Jack should balance the needs and requests of Euro bank by examining the interests of the investors. Decisions made in relation with strategies to be undertaken by the Euro Bank should be those which address interest’s majority of the investors. In the case where the needs and requests of the Euro Bank do not seem to address interests of the majority of investors, Jack should seek opinion of the majority of the LPs together with their principals who should assist in arriving at a decision which is fair to everyone. 5b) Would he be faced with a flood of defaults and withdrawal requests if he were to treat EuroBank gently?
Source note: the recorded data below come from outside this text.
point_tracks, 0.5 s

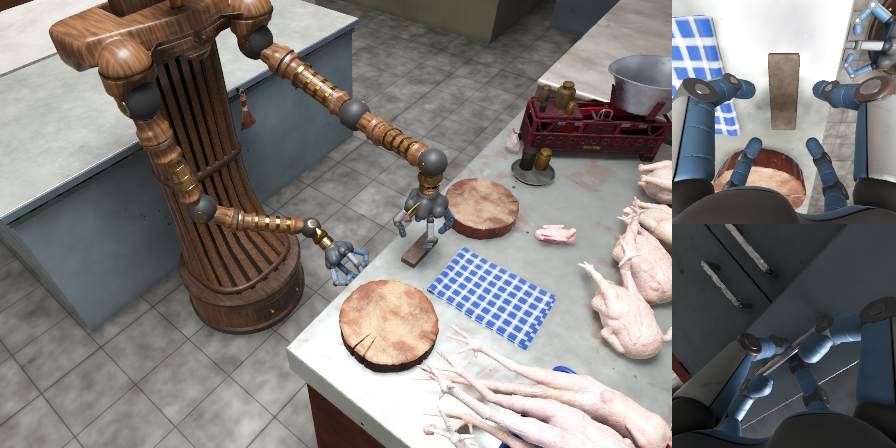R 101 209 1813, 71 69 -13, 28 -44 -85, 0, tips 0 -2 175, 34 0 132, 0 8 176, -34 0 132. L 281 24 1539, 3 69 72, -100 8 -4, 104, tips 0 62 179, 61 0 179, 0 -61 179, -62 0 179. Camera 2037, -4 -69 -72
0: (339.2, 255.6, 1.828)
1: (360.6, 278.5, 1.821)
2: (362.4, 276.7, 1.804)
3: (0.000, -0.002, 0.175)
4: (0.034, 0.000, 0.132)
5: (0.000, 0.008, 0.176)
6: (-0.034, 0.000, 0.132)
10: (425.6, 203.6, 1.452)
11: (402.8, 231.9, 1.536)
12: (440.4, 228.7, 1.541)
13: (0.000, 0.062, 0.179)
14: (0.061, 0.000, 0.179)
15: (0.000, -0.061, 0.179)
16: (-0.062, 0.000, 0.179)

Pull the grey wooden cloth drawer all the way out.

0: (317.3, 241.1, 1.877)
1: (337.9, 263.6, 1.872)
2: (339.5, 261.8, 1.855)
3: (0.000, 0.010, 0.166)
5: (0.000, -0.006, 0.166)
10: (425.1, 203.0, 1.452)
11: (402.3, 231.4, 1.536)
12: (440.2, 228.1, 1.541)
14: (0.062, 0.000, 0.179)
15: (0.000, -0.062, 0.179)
Yes, Jack Draper would be faced with a flood of defaults and withdraw requests if he treated the Euro Bank issues gently. This is because the fund had full support and commitment of its LPs and investors and any action to alter their investment would be received negatively. Also most of the LPs disliked each other and in case of any issue affecting their investment would explode causing some members to withdraw their investment commitment and hence lead to the downfall of the fund (Sorensen, 2014). 5c) What fiduciary duty did he owe to the non-defaulting LPs in BAFII and BAFIII that had apparently managed their finances more prudently than EuroBank?
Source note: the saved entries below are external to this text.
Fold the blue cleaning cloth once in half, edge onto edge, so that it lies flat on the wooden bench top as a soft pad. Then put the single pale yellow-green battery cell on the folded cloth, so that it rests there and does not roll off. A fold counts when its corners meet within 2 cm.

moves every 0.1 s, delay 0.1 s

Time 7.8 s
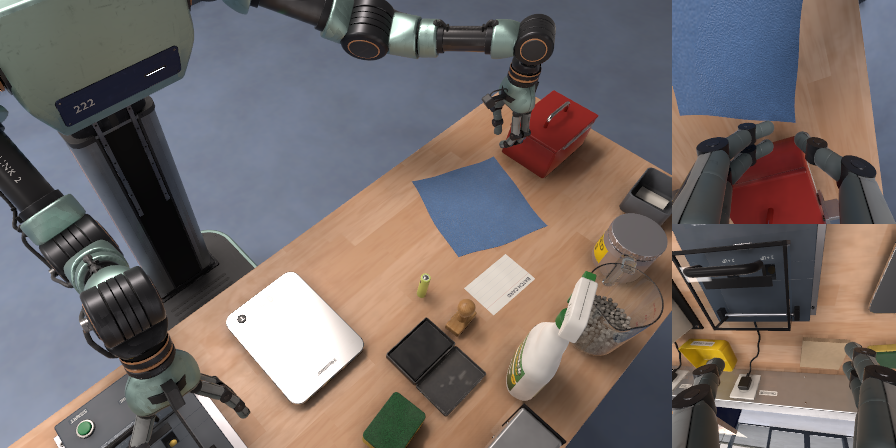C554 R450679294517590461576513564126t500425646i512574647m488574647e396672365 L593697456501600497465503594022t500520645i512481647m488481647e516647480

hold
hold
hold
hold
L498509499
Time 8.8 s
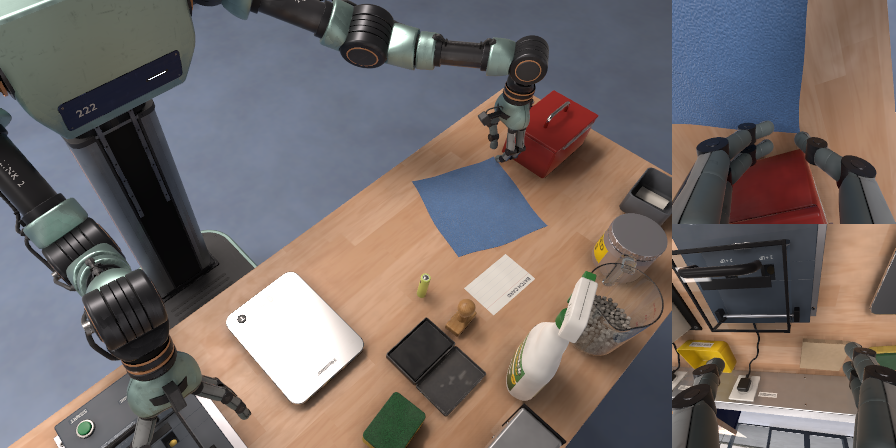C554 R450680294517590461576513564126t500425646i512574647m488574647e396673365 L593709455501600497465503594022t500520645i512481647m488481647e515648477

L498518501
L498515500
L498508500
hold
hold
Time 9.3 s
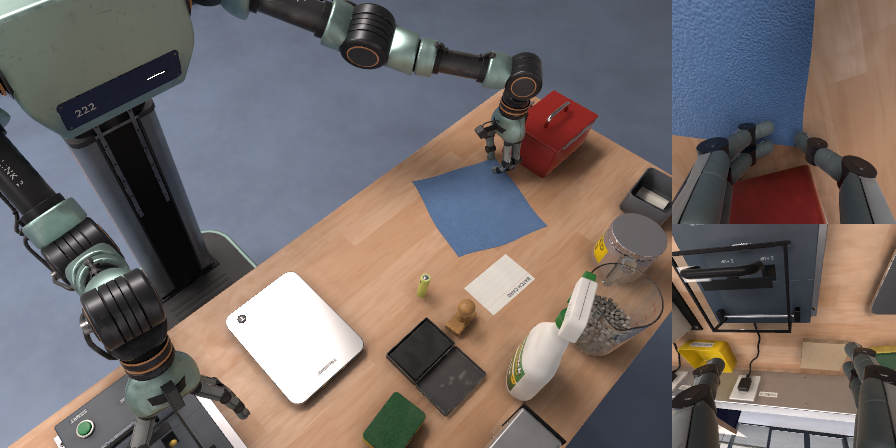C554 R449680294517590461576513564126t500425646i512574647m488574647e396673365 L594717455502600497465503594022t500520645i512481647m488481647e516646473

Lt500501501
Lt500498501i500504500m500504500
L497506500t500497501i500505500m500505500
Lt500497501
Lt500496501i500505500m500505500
Jack Draper owed to the non-defaulting LPs in BAF II and BAF III right to ensure that their funds were well managed. He himself was liable for any action that would negatively affect their interests. He should therefore ensure that in any action undertaken, interests of LPs are withheld upright. 5d) Would the GPs risk breaching the limited partner agreements to implement EuroBanks’s proposal? (Page 2 of the case states, GPs of BAF II have some discretion over enforcement of the forfeiture provision)
Yes, It would be GPs’ risk of breaching the LPs agreements if Euro Bank’s proposal was implemented. The Euro Bank’s proposal had not been incorporated in the Limited Partnerships agreements. It therefore did not have any right to be implemented. In case where Euro Bank’s proposal was the only solution available to secure LP’s funds, it would have been mandatory that the limited partner agreements would be corrected in order to provide a clause which would allow the Euro Bank proposal to be implemented. No clause existed and therefore implementing Euro Bank’s proposal would be a direct breach of the limited partner’s agreements.
REFERENCES:
Acharya, V. V. (2013). Corporate governance and value creation: Evidence from private equity. Review of Financial Studies, , 26(2), 368-402. Huther, N. R.-W. (2015). Paying for performance in private equity: evidence from management contracts. Duke University. Sensoy, B. A. (2014). Limited partner performance and the maturing of the private equity industry. Journal of Financial Economics, , 112(3), 320-343. Sorensen, M. W. (2014). Valuing private equity. Review of Financial Studies, , 27(7), 1977-2021.